I found this through a File 770 article as a finalist in the Self-Published Science Fiction Competition, and the story of a gentle robot trying to protect a child in the robot apocalypse sounded oddly uplifting and it turned out to be so. After the robot uprising when his best friend/owner is killed and the hotel he calls home is destroyed, cleanerbot Block leaves Chicago looking for somewhere else he can clean in peace, and maybe find someone he can watch movies and play chess with. What he finds instead is a baby girl, that, for some reason, the superintelligence behind the robot uprising wants. Block has to carry the infant across the country, trying to get to the haven of New Denver, hiding from both humans and AIs alike.
I’m not a big fan of post-apocalyptic novels, but this was a lot of fun. Block is a flawed character who makes a lot of mistakes, and, unlike, say, Murderbot, he doesn’t have the skills or the kit to protect himself, at least not without being really inventive.
Nova, the human maybe-soldier he teams up with is an interesting character too, although we see her through Block’s eyes, with his spin on things, and he’s not exactly the most reliable narrator and has a tendency to think the worst (and, let’s be honest, to panic as well). The mystery of why everyone is after the baby is the thread that keeps you going throughout the book, the only explanation coming from one of Block’s pursuers near the end which raises many more questions than it answers.

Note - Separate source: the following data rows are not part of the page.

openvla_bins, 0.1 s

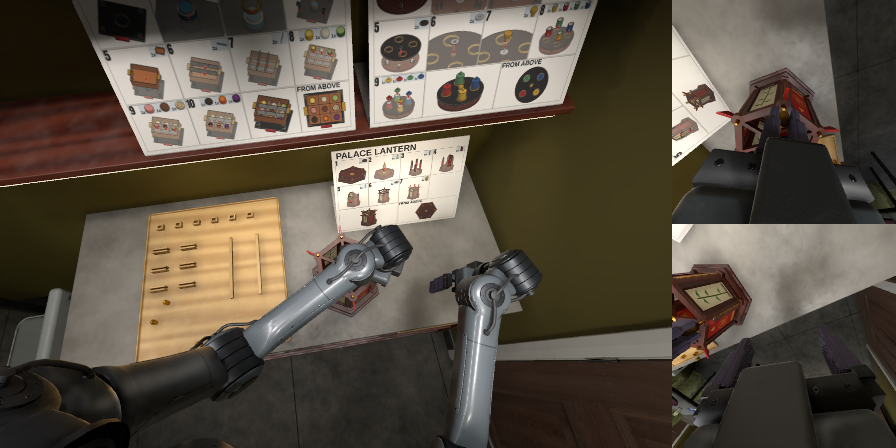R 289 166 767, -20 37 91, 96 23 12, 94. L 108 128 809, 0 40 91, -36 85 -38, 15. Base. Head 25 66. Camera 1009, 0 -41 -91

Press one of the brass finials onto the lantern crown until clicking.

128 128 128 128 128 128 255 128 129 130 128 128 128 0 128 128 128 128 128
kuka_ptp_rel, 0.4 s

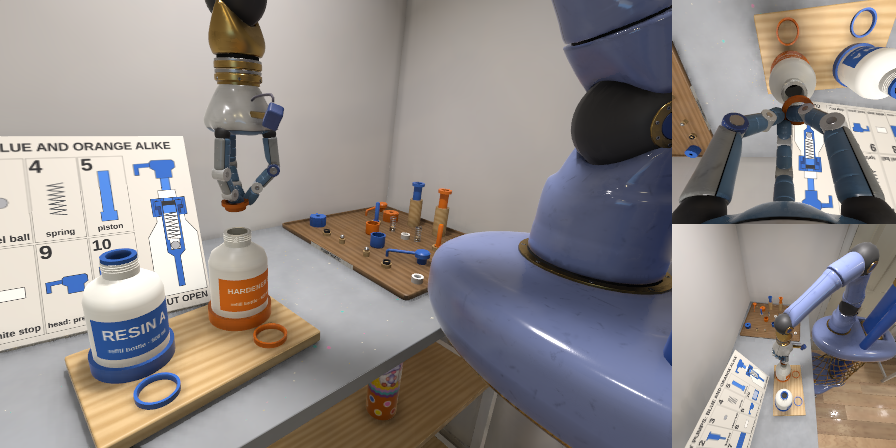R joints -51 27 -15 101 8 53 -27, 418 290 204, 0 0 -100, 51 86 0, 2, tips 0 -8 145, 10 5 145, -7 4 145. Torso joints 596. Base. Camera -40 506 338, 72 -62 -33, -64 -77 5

The worldbuilding is fairly broad-brush but it’s a fast-paced entertaining read. The AIs seem very human in their thought patterns, and while Charlie Stross explained this away in his Saturn’s Children, there’s no explanation here. Even the non-human AIs, such as the smart cars seem to think like humans.
The book ends on a cliffhanger, which is a bit annoying, and I would have liked some more of answers in this book, but it didn’t annoy me enough that I won’t read the next one in the series.